信刻的心中好生興奮,在這樣荒涼的曠野中縱馬奔馳,無疑是極其爽快的事情,尤其是前面還有着一千獵物的時候,他的心中更是高興。雖然對方的隊伍中不時有小股騎兵從主隊中剝落,往大道兩邊的曠野中跑去,不過信刻並沒有去理會他們,他的注意力始終集中在敵軍隊伍中間那個服飾高貴的騎兵身上。只是對方的馬匹特別的神駿,兼之又熟悉地形,雖然追出了近三十里,但是信刻的大軍離對方始終保持着兩裡的距離。
就在這時,對方的速度似乎慢了一點,而僅剩的幾百百騎隊居然拖成了兩個長長地縱隊狼狽逃竄。看到敵軍如此,信刻的心中更是激動,於是狠狠的甩了幾鞭子,於是隊伍的前進速度又加快了幾分。就在這時,信刻突然發現那個服飾高貴的漢子似乎回頭衝着自己得意的一笑,信刻的心中頓時涌起了一陣不好的預感,連帶着他的馬速也跟着慢了下來。饒是如此,信刻的一萬騎兵還是以極快的速度跟在了對方的後面。
信刻的心中正在疑惑,耳邊突然傳來了一聲脆響,似乎是什麼東西突然斷裂。而這一瞬間已經衝在了前面的幾百騎兵居然不知所蹤了。
冰面?信刻大驚,大吼了一聲“停下!”而人則是在馬鐙上用力一點,整個人頓時就騰空而起,然而他身邊的騎兵可沒有他這麼好的身法,在他騰空而起的那一瞬間,已經有兩千多名騎兵掉進了冰面。而後面的騎兵雖然聽見前面的驚呼,但是情急之間又很難停下,於是又有不少的騎兵被後面的同伴給硬生生的撞進了冰面,隊伍頓時變得混亂不堪。而等到信刻從空中落下的時候,餘下的士兵們已經控制住了戰馬,而這個時候,已經有大約三千名騎兵掉進了冰面。

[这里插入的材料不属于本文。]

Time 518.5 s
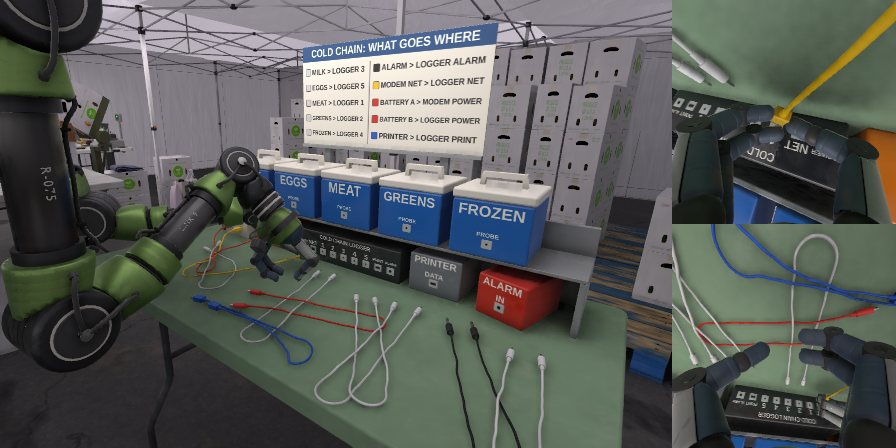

直到此時,信刻才得以完全看見這裡的情況。這是一個很深很廣的天然湖泊,至少掉進了三千騎兵之後根本沒有一點的反應。由於天氣的嚴寒,湖面上結了厚厚的一層冰。可是冰面雖厚,但是也還沒有達到能夠讓騎兵廝殺的程度。那兩隊騎兵之所以能夠逃走,只是因爲他們實現在湖面上打下了木樁,然後在上面鋪設了木板。信刻的心中一陣惱怒,原本以爲對方是馬力不繼所以速度放慢,哪知道對方卻是在放低速度辨認道路。偷雞不成蝕把米,一千騎兵沒有捉到,反而陪上了三千兄弟。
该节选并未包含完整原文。